Importance
Mood disorders frequently co-occur with medical diseases that involve inflammatory pathophysiologic mechanisms. Immune responses can affect the brain and might increase the risk of mood disorders, but longitudinal studies of comorbidity are lacking.
Objective
To estimate the effect of autoimmune diseases and infections on the risk of developing mood disorders.
Design
Nationwide, population-based, prospective cohort study with 78 million person-years of follow-up. Data were analyzed with survival analysis techniques and adjusted for calendar year, age, and sex.
Setting
Individual data drawn from Danish longitudinal registers.
Participants
A total of 3.56 million people born between 1945 and 1996 were followed up from January 1, 1977, through December 31, 2010, with 91 637 people having hospital contacts for mood disorders.

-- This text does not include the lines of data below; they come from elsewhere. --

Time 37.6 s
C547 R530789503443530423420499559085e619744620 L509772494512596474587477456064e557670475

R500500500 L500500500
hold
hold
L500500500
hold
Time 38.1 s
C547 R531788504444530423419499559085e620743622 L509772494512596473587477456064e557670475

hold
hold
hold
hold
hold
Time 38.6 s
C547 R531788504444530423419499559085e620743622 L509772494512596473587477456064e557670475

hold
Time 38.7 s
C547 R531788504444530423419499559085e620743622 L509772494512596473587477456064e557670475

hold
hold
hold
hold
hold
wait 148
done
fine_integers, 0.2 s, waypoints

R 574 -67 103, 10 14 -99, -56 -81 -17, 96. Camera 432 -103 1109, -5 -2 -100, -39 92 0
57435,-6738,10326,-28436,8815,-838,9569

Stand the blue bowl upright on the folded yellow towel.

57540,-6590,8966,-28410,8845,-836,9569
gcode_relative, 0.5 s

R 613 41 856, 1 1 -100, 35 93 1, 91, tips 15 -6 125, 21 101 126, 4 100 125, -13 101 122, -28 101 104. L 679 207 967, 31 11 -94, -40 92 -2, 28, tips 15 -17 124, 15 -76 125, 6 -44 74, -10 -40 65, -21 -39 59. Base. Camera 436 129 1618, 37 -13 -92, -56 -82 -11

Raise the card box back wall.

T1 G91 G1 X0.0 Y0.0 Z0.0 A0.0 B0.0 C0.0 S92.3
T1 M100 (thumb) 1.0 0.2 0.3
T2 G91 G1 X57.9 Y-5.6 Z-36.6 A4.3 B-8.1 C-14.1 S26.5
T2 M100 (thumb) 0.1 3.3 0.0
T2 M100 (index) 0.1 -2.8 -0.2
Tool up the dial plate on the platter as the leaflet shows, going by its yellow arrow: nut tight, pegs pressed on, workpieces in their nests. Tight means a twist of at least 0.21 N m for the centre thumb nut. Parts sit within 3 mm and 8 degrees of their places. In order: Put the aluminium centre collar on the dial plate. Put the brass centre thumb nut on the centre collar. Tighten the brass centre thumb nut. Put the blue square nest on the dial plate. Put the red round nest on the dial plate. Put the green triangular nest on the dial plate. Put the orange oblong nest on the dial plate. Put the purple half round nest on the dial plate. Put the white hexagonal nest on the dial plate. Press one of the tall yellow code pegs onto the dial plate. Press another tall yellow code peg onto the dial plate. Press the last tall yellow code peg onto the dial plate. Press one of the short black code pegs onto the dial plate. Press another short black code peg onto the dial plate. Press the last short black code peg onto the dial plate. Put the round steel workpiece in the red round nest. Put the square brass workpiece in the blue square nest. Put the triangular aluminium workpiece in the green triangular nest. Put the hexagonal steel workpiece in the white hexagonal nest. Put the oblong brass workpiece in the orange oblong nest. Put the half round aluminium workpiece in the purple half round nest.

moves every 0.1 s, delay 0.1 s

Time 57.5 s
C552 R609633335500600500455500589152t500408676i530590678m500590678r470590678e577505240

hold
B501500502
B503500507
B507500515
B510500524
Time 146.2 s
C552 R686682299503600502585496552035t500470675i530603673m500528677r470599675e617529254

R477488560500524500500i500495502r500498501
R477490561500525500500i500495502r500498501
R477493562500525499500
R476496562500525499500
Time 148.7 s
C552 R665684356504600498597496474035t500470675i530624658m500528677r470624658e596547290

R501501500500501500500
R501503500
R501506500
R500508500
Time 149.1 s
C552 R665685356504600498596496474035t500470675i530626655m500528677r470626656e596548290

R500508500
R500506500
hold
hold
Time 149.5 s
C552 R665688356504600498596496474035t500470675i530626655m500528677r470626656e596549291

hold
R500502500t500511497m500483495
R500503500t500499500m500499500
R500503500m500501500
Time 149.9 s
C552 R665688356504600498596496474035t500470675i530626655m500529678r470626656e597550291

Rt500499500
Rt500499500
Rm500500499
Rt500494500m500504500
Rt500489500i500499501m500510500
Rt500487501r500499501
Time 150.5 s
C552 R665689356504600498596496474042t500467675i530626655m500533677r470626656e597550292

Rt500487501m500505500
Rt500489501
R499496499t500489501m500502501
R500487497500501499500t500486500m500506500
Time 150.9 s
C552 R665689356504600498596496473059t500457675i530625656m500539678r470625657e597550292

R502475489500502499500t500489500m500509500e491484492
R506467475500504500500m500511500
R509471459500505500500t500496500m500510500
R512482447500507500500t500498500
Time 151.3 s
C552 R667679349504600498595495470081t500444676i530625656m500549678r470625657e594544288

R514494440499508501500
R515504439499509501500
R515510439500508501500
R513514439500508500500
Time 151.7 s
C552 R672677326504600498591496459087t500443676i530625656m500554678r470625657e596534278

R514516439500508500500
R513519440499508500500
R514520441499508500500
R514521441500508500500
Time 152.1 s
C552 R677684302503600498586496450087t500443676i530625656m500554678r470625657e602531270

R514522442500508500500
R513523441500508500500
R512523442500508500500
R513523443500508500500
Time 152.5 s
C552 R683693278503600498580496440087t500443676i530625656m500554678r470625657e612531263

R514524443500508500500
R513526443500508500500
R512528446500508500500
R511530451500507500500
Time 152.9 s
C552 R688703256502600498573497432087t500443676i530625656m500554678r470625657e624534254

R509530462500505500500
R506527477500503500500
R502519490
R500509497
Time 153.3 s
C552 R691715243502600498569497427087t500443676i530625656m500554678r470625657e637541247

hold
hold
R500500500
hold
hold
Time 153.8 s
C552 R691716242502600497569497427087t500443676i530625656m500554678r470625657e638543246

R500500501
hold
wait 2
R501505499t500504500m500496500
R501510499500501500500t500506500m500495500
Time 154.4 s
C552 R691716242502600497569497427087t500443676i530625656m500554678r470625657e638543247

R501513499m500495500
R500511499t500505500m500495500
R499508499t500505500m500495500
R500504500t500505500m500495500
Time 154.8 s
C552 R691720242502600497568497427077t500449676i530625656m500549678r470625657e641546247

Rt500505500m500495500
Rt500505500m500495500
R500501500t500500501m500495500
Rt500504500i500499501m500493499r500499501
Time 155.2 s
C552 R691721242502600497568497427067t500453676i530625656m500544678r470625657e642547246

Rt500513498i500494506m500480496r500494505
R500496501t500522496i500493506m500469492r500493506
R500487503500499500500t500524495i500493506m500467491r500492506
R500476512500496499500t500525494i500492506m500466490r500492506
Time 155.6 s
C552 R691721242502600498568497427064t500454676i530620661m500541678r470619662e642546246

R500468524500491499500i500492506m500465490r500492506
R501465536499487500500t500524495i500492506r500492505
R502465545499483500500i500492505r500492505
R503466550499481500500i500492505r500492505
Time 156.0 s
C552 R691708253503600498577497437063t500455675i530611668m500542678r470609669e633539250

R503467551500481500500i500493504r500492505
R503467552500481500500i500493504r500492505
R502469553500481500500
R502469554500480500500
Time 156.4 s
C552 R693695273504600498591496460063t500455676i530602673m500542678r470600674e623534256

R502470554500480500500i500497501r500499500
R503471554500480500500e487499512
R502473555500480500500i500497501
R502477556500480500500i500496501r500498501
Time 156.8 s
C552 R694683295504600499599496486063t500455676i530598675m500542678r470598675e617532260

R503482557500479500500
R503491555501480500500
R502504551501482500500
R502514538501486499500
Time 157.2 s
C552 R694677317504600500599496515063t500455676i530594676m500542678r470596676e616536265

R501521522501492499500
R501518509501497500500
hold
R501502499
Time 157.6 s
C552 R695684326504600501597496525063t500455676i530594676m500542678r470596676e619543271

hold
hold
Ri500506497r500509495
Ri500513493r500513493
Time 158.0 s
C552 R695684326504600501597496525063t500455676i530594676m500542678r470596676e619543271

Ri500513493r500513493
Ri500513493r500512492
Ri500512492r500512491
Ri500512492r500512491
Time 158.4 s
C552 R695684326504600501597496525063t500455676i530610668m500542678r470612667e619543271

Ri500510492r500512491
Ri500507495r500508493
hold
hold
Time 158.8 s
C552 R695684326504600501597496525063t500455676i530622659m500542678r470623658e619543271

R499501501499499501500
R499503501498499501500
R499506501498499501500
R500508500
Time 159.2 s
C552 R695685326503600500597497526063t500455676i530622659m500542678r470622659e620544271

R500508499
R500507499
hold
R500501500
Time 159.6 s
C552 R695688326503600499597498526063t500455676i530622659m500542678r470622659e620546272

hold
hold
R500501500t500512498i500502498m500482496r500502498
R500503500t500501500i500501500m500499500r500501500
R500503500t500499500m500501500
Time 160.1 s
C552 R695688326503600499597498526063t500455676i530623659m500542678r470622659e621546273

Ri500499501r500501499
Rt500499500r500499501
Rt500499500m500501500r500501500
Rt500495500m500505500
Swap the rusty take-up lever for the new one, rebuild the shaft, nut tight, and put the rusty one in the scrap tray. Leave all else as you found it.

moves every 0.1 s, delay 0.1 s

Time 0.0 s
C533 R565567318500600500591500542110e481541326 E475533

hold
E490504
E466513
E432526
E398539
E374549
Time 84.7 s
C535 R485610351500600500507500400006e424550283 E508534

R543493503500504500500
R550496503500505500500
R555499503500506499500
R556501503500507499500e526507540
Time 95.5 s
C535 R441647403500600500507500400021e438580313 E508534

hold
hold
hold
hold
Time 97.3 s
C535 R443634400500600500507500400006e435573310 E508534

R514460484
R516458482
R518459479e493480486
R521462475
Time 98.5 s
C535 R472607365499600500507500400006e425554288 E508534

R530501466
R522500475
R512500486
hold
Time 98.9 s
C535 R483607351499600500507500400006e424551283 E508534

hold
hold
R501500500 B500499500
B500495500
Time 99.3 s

Main Outcomes and Measures
The risk of a first lifetime diagnosis of mood disorder assigned by a psychiatrist in a hospital, outpatient clinic, or emergency department setting. Incidence rate ratios (IRRs) and accompanying 95% CIs are used as measures of relative risk.
Results
A prior hospital contact because of autoimmune disease increased the risk of a subsequent mood disorder diagnosis by 45% (IRR, 1.45; 95% CI, 1.39-1.52). Any history of hospitalization for infection increased the risk of later mood disorders by 62% (IRR, 1.62; 95% CI, 1.60-1.64). The 2 risk factors interacted in synergy and increased the risk of subsequent mood disorders even further (IRR, 2.35; 95% CI, 2.25-2.46). The number of infections and autoimmune diseases increased the risk of mood disorders in a dose-response relationship. Approximately one-third (32%) of the participants diagnosed as having a mood disorder had a previous hospital contact because of an infection, whereas 5% had a previous hospital contact because of an autoimmune disease.
Conclusions and Relevance
Autoimmune diseases and infections are risk factors for subsequent mood disorder diagnosis. These associations seem compatible with an immunologic hypothesis for the development of mood disorders in subgroups of patients.